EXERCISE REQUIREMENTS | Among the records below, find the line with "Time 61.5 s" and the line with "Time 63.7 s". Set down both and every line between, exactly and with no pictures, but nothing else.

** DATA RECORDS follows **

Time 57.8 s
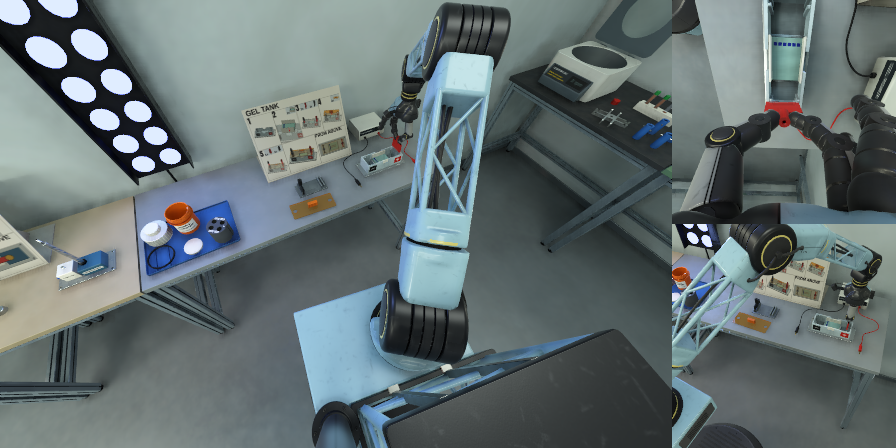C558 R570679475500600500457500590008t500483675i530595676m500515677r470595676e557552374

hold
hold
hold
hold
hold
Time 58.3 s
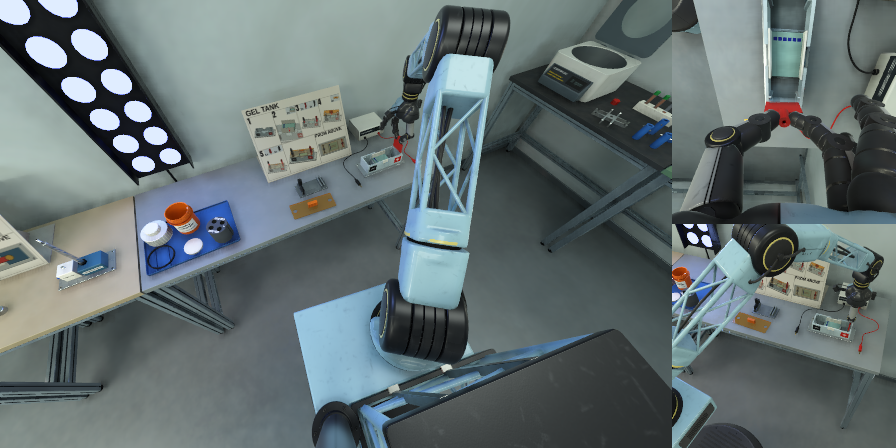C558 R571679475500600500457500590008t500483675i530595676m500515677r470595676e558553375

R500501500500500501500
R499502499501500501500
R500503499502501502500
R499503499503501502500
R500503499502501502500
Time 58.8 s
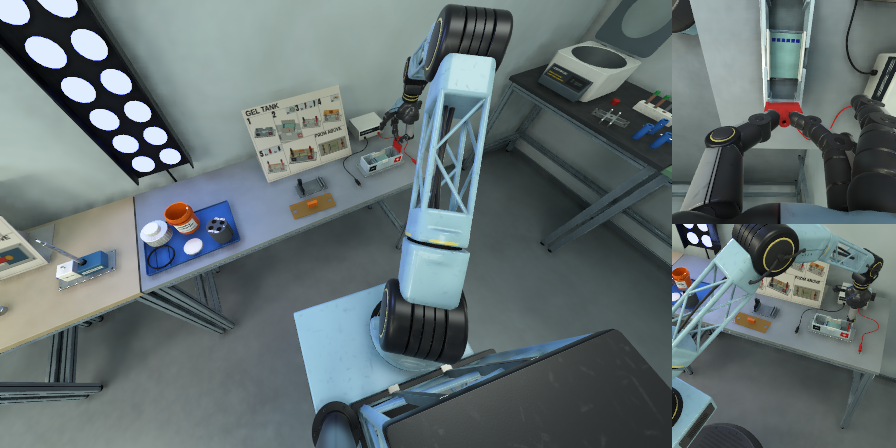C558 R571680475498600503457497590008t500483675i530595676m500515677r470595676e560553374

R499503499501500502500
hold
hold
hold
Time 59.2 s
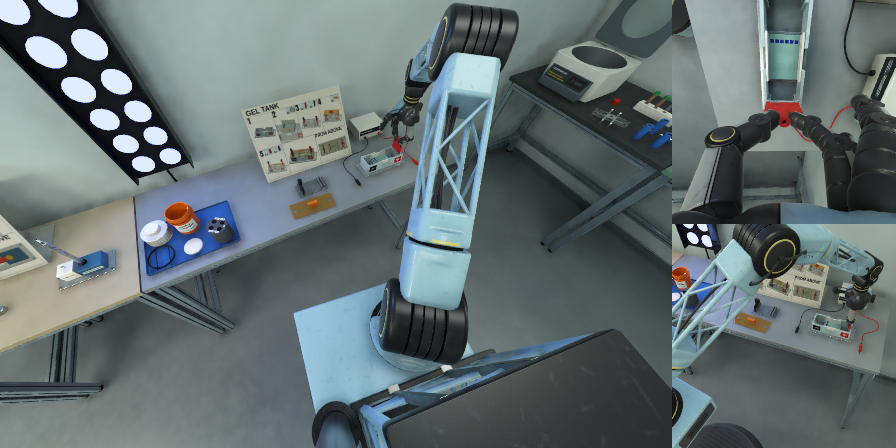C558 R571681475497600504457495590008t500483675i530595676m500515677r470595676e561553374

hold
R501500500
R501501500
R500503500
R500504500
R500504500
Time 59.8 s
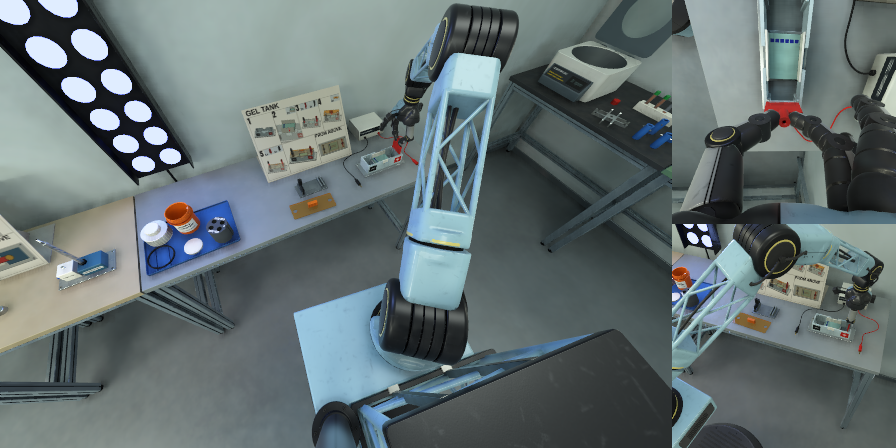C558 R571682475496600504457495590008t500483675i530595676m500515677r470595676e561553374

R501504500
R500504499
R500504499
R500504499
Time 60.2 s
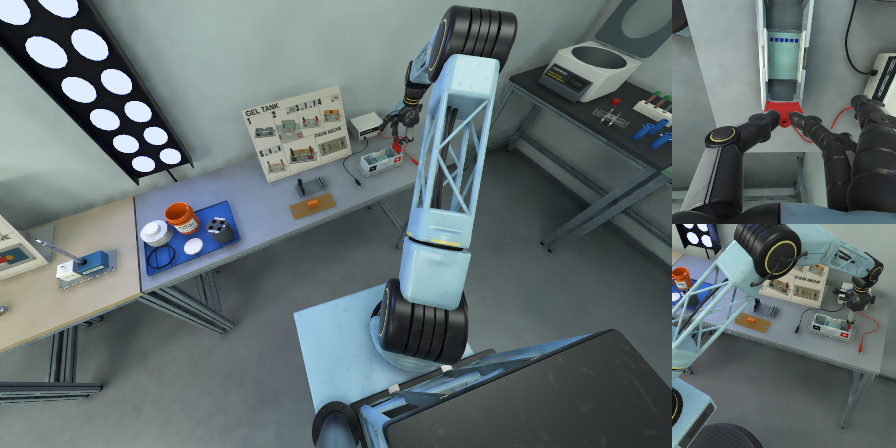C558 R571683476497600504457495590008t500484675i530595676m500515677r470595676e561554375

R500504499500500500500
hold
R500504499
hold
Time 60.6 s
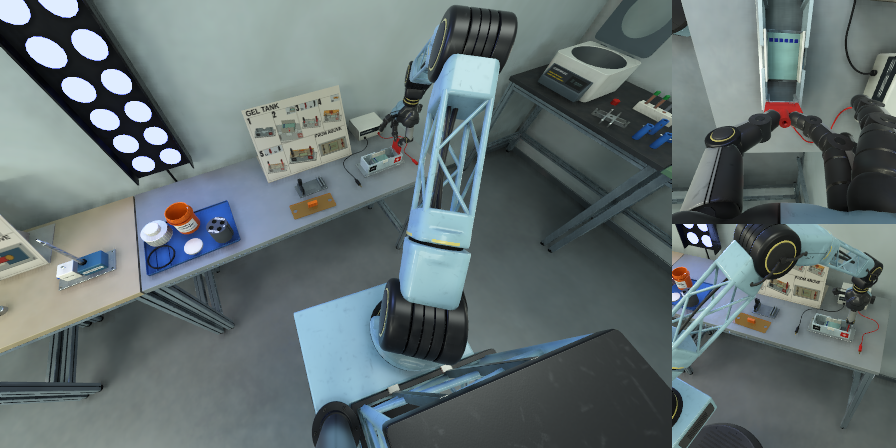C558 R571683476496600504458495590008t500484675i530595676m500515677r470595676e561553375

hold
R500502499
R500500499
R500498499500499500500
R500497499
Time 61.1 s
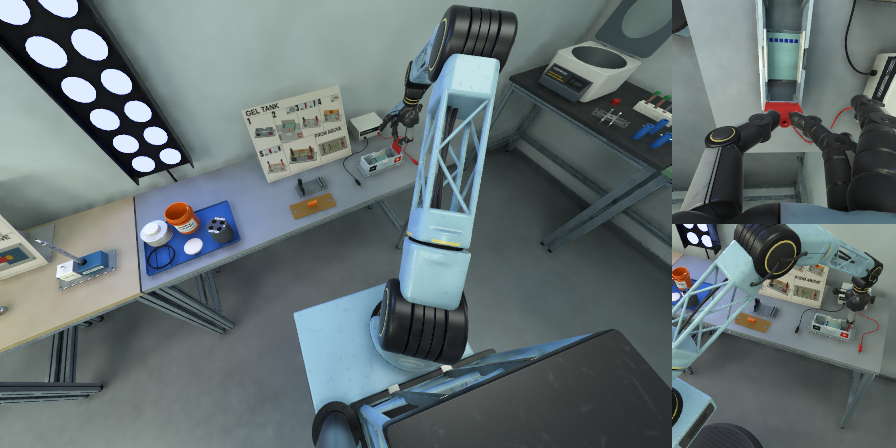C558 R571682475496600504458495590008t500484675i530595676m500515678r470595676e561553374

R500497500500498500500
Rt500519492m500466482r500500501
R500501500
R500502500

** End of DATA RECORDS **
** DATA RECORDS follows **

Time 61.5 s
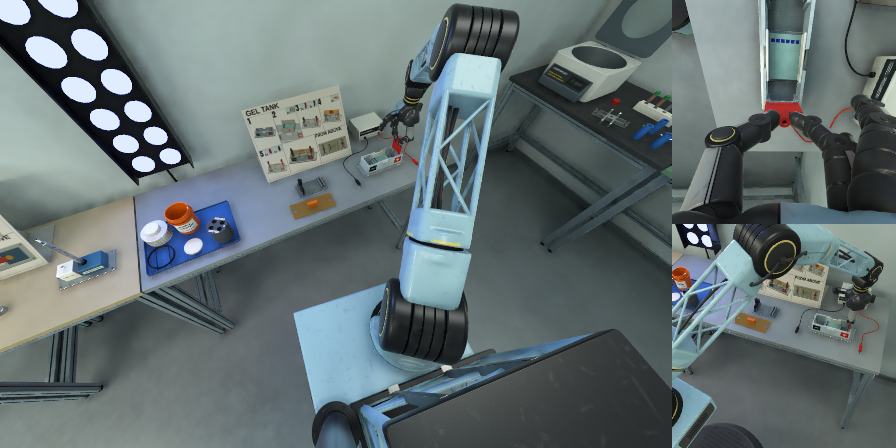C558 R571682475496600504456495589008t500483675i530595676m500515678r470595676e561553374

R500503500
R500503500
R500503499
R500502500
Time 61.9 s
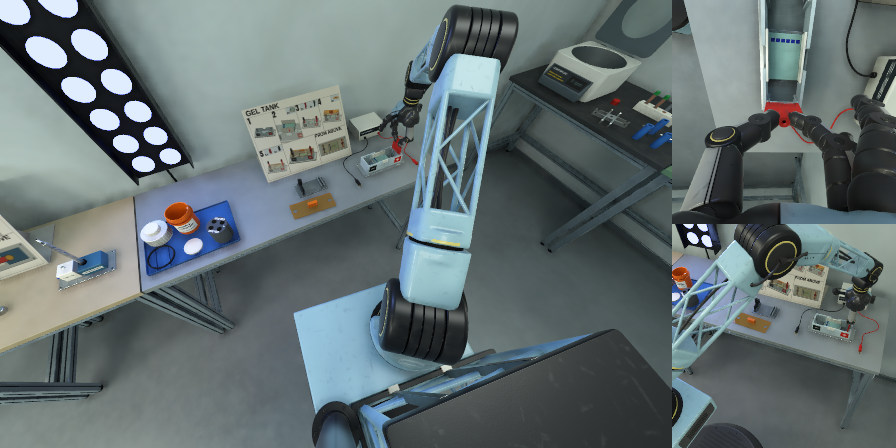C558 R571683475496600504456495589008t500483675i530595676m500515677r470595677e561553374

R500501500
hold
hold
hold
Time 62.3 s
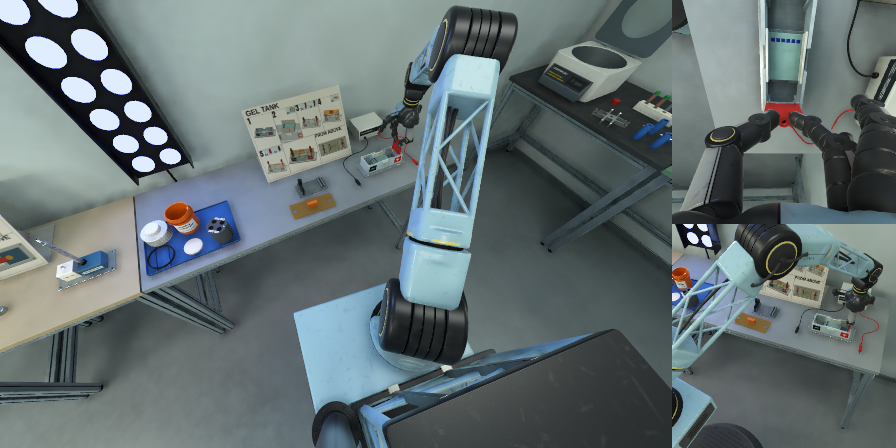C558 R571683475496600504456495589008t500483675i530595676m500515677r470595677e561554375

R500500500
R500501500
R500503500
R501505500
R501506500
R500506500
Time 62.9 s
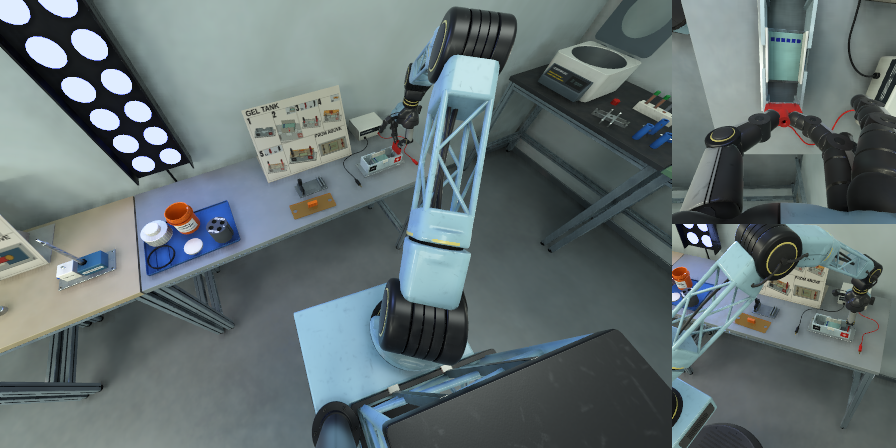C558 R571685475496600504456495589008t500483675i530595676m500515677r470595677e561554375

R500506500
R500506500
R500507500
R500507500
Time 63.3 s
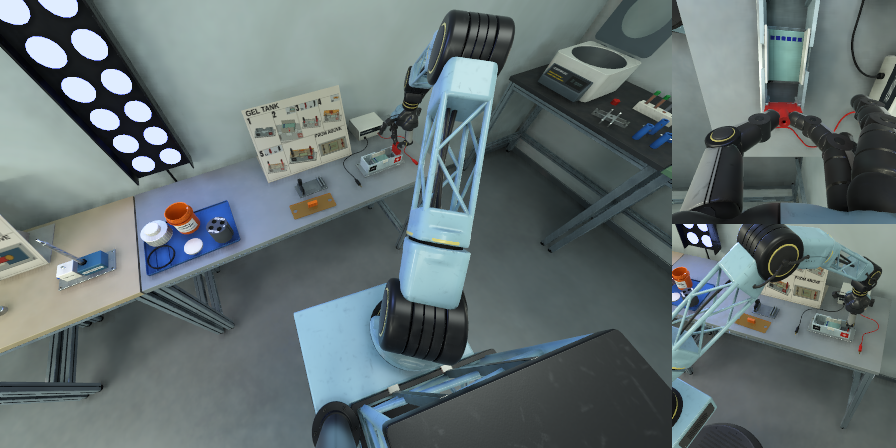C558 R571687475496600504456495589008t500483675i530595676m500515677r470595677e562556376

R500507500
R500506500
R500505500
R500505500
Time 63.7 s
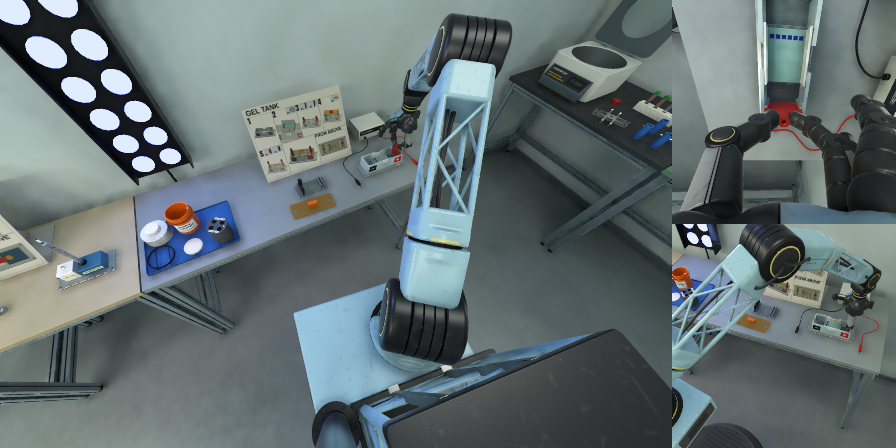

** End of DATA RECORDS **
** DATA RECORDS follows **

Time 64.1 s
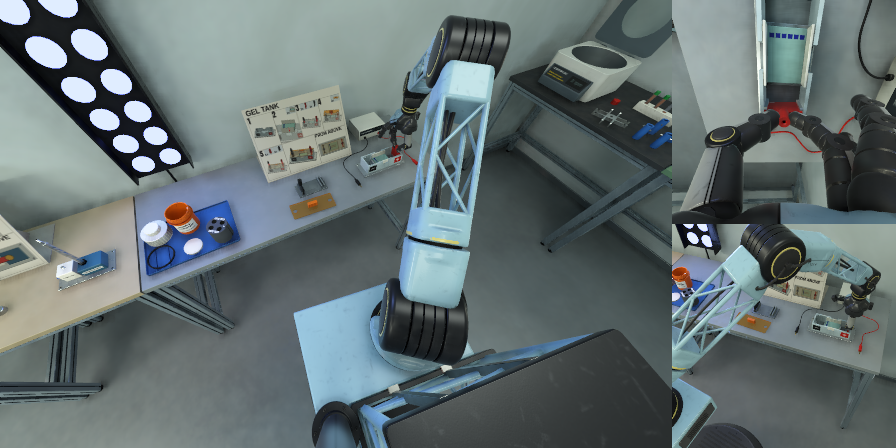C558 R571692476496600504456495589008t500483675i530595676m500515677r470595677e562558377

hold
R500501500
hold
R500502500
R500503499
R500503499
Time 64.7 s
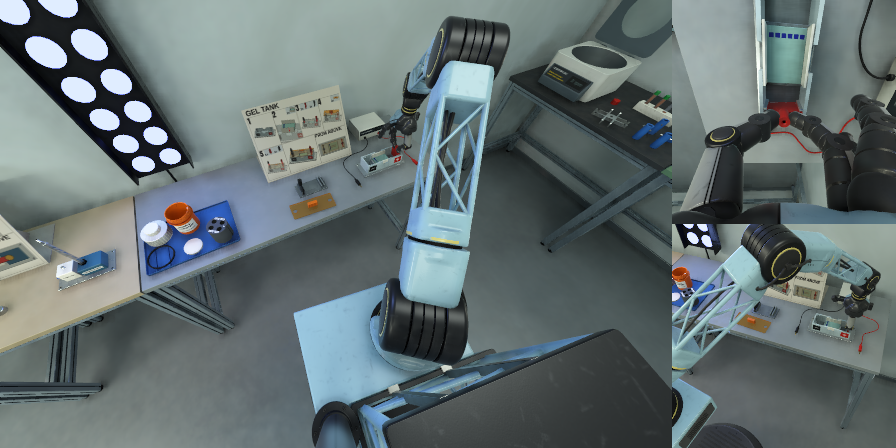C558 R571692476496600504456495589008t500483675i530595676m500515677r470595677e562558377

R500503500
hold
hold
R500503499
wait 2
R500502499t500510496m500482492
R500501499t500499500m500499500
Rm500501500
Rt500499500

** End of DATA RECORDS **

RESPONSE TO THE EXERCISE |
Time 61.5 s
C558 R571682475496600504456495589008t500483675i530595676m500515678r470595676e561553374

R500503500
R500503500
R500503499
R500502500
Time 61.9 s
C558 R571683475496600504456495589008t500483675i530595676m500515677r470595677e561553374

R500501500
hold
hold
hold
Time 62.3 s
C558 R571683475496600504456495589008t500483675i530595676m500515677r470595677e561554375

R500500500
R500501500
R500503500
R501505500
R501506500
R500506500
Time 62.9 s
C558 R571685475496600504456495589008t500483675i530595676m500515677r470595677e561554375

R500506500
R500506500
R500507500
R500507500
Time 63.3 s
C558 R571687475496600504456495589008t500483675i530595676m500515677r470595677e562556376

R500507500
R500506500
R500505500
R500505500
Time 63.7 s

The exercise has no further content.